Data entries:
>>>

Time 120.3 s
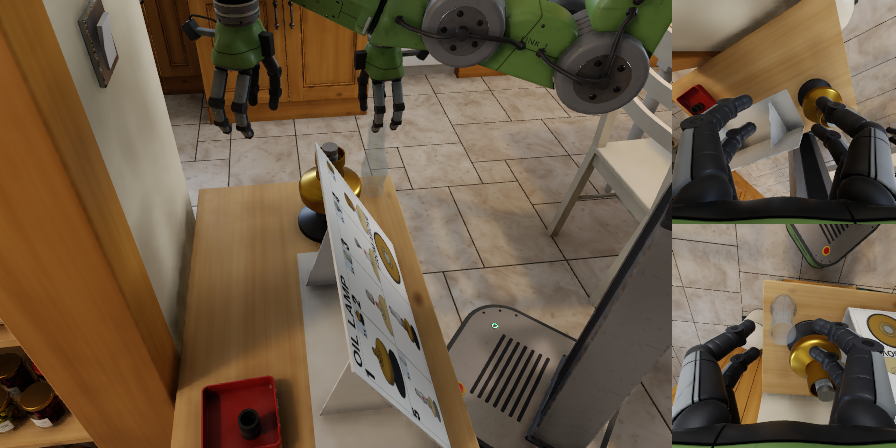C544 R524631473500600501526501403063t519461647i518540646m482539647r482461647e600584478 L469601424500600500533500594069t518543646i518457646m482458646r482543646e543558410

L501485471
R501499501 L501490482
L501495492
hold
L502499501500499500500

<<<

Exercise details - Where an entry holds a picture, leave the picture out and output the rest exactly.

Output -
Time 120.3 s
C544 R524631473500600501526501403063t519461647i518540646m482539647r482461647e600584478 L469601424500600500533500594069t518543646i518457646m482458646r482543646e543558410

L501485471
R501499501 L501490482
L501495492
hold
L502499501500499500500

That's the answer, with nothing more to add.